Prediction of ground ahead of tunnel boring machine (TBM) using electrical resistivity

Abstract

Various tunnels and underground structures have been constructed due to the influence of the gradual urbanization. The tunneling with explosives in the urban area is avoided due to the blasting vibration and noise that can occur the civil complaint. The mechanical excavation machines whose diameter is less than 5 m has been usually employed instead of the blasting method. The site investigations such as coring and surface geophysical survey are conducted to predict the ground condition along the tunnel before construction. However, the site investigation cannot be performed in intended position owing to the deeper depth of tunnel and the pavement of the surface and they induce the inaccurate prediction of the ground condition. A sudden appearance of the anomaly which is not detected during the site investigation can occur the loss of the budget and time. Therefore, the prediction ahead of the tunnel should be conducted during the tunnel excavation. Among various tunnel ahead prediction methods, the electromagnetic method is most suitable.
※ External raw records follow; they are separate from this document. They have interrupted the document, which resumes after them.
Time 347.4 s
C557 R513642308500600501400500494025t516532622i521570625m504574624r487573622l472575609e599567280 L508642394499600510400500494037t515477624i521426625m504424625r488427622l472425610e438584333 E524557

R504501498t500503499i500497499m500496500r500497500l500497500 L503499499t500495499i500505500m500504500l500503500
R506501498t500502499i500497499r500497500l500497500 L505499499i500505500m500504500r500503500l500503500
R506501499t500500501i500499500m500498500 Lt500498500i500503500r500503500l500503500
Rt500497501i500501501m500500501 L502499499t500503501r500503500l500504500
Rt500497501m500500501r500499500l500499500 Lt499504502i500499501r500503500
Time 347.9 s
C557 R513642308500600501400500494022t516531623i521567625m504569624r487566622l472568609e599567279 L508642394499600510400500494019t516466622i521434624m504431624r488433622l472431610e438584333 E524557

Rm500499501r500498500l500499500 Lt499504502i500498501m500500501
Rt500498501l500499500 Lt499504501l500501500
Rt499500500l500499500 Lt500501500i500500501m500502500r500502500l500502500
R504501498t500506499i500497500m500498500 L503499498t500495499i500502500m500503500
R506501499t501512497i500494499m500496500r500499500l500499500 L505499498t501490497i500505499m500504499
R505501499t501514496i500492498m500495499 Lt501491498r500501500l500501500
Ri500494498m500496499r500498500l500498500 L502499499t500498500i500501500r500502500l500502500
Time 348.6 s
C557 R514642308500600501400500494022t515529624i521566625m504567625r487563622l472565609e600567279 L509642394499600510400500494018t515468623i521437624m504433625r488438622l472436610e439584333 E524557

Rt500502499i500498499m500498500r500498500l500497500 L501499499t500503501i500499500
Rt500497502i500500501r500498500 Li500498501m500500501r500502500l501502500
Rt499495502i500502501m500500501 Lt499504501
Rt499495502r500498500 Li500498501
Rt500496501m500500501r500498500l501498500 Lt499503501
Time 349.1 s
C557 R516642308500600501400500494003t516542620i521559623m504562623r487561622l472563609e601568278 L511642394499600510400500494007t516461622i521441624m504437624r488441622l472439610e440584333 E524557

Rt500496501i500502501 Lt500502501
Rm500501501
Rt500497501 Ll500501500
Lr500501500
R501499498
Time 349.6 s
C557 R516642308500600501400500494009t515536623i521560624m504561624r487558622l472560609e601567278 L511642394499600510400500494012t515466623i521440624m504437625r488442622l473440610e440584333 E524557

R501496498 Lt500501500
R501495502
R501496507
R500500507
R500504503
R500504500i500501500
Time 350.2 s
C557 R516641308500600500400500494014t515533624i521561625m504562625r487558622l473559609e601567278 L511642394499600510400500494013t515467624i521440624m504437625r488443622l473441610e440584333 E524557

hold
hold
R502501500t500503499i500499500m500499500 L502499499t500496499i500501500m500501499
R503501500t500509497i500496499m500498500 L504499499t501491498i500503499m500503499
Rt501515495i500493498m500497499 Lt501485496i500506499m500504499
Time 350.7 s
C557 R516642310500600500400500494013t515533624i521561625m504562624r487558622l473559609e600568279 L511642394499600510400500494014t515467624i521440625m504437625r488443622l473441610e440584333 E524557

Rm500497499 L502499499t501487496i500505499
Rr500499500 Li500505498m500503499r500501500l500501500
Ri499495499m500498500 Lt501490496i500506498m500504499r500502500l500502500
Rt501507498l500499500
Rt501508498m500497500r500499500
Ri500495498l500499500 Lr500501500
Previous researches with electromagnetic method still have problems such as no consideration of the electrode shape and size during the virgin ground resistivity measurement and conductive materials near the TBM. In addition, the prediction range is certainly reduced by the small diameter of the tunnel. In this dissertation, the theoretical electrical resistance and the geometric factor were derived with consideration of the shape (spherical, disc, conical and cylindrical) and size of the electrodes and they were verified with the experimental tests. The theoretical solutions for layered media were derived and verified with the experimental and numerical method. Arrangements of the electrodes were suggested to prevent the reduction of the prediction range due to the small diameter of the tunnel. Theoretical equations were derived for the arrangements with considering the change of the layers. Finally, the theoretical equations were applied on three field tests and the numerical simulations were conducted in ideal situation. Back analysis was performed with the derived equations from this dissertation.